A partir de 22 heures, c’est toutes les 5 minutes. Toutes les 5 minutes, Murielle, petite main de la permanence de Marie-Arlette Carlotti, fend la foule et donne des résultats partiels. « Marie-Arlette en tête » crie-t-elle de sa voix perçante. L’impasse Fissiaux où est nichée la permanence de la candidate socialiste résonne. « On a gagné! On a gagné! » chantent militants et sympathisants de la ministre déléguée aux personnes handicapées. Plus l’heure avance et plus l’écart se creuse avec le député sortant, l’UMP Renaud Muselier.
« Marie-Arlette gagne avec 1723 voix d’avance. En pourcentage, 51,8% pour Marie-Arlette et 48,16% pour Muselier, Ouais on a gagné! » lance Murielle au final. La foule est aux anges, le voisin du troisième, qui lance de l’eau pour dormir tranquille, beaucoup moins. Qu’importe pour les militants, la victoire est là, elle est palpable. Enfin… « Ce sont des années de militantisme sur le 4/5! Marie-Arlette ça fait des années qu’elle est là et qu’elle rame et qu’elle veut gagner. Ça y est ce soir, c’est fait!« . Murielle n’a plus de voix. Heureux présage.
Il a enfin délesté ses portables. Vartan Arzoumanian, trentenaire, arménien d’origine et marseillais avant tout, laisse le stress de la campagne derrière lui et fait des bises au premier venu. Le jeune homme est aux cotés de Marie-Arlette Carlotti depuis longtemps. Il a même été son candidat suppléant en 2007. C’est surtout la personne qui a permis à Carlotti de labourer sa circonscription. Collage d’affiche, attaché de presse, conseiller, vidéaste, il aura tout fait pour elle. Ce soir, il sourit. C’est sa première victoire électorale. Puis, il se reprend. Carlotti arrive, il va falloir pour Vartan gérer les journalistes et la foule joyeuse.
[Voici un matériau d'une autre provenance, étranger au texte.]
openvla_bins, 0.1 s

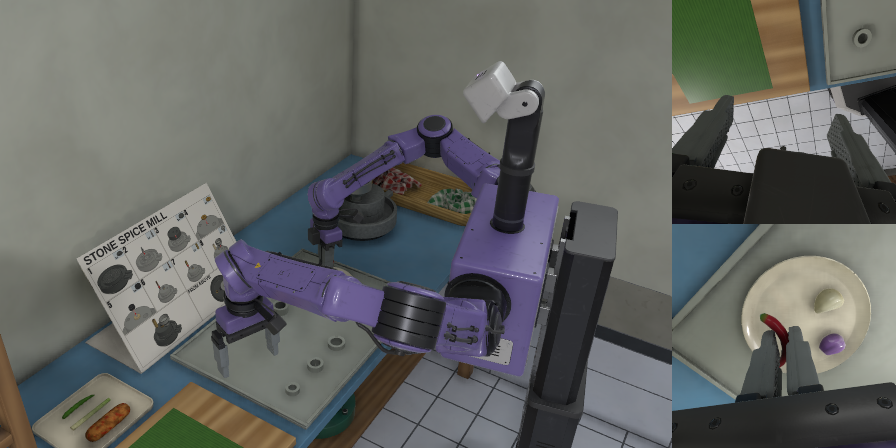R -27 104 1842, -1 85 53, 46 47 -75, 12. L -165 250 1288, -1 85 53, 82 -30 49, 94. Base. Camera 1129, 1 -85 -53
Marie-Arlette Carlotti sort de sa voiture, s’achemine tant bien que mal dans l’impasse Fissiaux. Ses premiers mots vont pour les électeurs évidemment mais aussi pour les socialistes de sa ville. »Après avoir obtenu la confiance du président François Hollande et celle du Premier ministre Jean-Marc Ayrault, j’ai eu celle des citoyens de Marseille et celle-là m’est encore plus précieuse. J’ai rassemblé au-delà de la gauche. Les Marseillais en ont assez de l’image que l’on donne de Marseille, y compris parfois dans notre propre camp. Nous allons maintenant travailler pour 2014 au service des Marseillais, et avec Eugène Caselli nous serons des partenaires. » 2014 autrement dit les élections municipales à Marseille. Après avoir mis le bazar à droite, voilà que Marie-Arlette Carlotti envisage la bazar dans la gauche marseillaise. N’en déplaise au voisin du troisième.